The first one is based on the idea of a division of labour and, consequently, a market economy (with inherent competition);

The second – on the idea of cooperation (cooperative economy [6].

Any external regulation, such as state regulation, leads to the deformation of economic structures and relations, and always for the benefit of this external and to the detriment of the economy itself.

What is property? A way of life

The concept of property includes:

  • Possession
  • Directive
  • Control
  • Exclusion

In our country, the notion of ownership, since the early 90s, since privatization, has taken root only as ownership, and in 99% of cases, as illegal and criminal. In Russia in general, historically, the concept of property has never been formed. A striking example is Suvorov. Catherine II gave him the ownership of the Polish town of Kobrin (now Belarus, Brest region), and after a very short time, Paul I exiled the generalissimo to the same Kobrin, where Suvorov died in prison and under police surveillance. In the mid-90s I worked a lot in the collective farms of the Vologda region, dismantling the slave-holding collective farm system. I remember such a vivid public dialogue with one local peasant:

  • The owner draws the boundary of his own self on the boundaries of his household
  • It turns out I’m my cow?
  • And
  • And my vegetable garden is me?
  • And the vegetable garden
  • And my wife?
  • And the wife

He listed different items for a long time and finally asked:

  • And myself?
  • Aye!

For him, who as a child had survived collectivization and, after the war, four years in a camp “for spikelets”, it was an ontological and moral turmoil.

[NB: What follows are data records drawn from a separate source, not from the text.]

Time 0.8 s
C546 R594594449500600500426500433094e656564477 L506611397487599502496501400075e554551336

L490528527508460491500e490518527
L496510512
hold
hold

Household is always a way of life, handed down from generation to generation, transforming and changing, yet unchanging in its homeostasis: a woman grabs a frying pan from above or below like her mother, and that one is like her mother, and that one is like her mother, and so on.

Production and reproduction ideology

The Soviet economy was built on a production ideology:

  • Maximization of results with minimization of costs (hence predatory attitude to natural and human resources)
  • Development of natural resources as devastation of territories
  • Irretrievable removal of source materials
  • Selling what can be produced rather than producing what can be sold (anti- market principle of economics)

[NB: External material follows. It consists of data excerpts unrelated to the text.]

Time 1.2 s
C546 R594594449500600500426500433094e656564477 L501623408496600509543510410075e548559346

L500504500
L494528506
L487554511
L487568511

The reproductive ideology is in stark contrast to the production ideology:

  • Resources improve their quality during their exploitation (in Germany, the owner of agricultural land is legally obliged to increase the fertility and productivity of the land)
  • Economic activity is purposeless and value-oriented
  • The economy is cyclical rather than vectoral, male time dominates here
  • Economy comprehensively (historically, naturally) rather than systematically (technically, artificially)

References

  1. Bulgakov SN. Philosophy of Economy. 1990.
  2. Ivanov VV. Reconstruction of the structure, symbolism and semantics of the Indo- European funeral rite. Studies in the field of Baltic-Slavic spiritual culture. 1990.
  3. Sedakova A. The theme of share in funeral rites. Researches in the field of Baltic-Slavic culture.1990.
  4. Toporov VN. Note on two Indo-European verbs of dying. Studies in the field of Baltic-Slavic spiritual culture. 1990.
  5. Toffler O. Predictions and preconditions. Sociological Studies. 1987; 5.
  6. Chayanov AV. Peasant farming. 1989.
  7. Yailenko VP. Archaic Greece and the Middle East. 1990.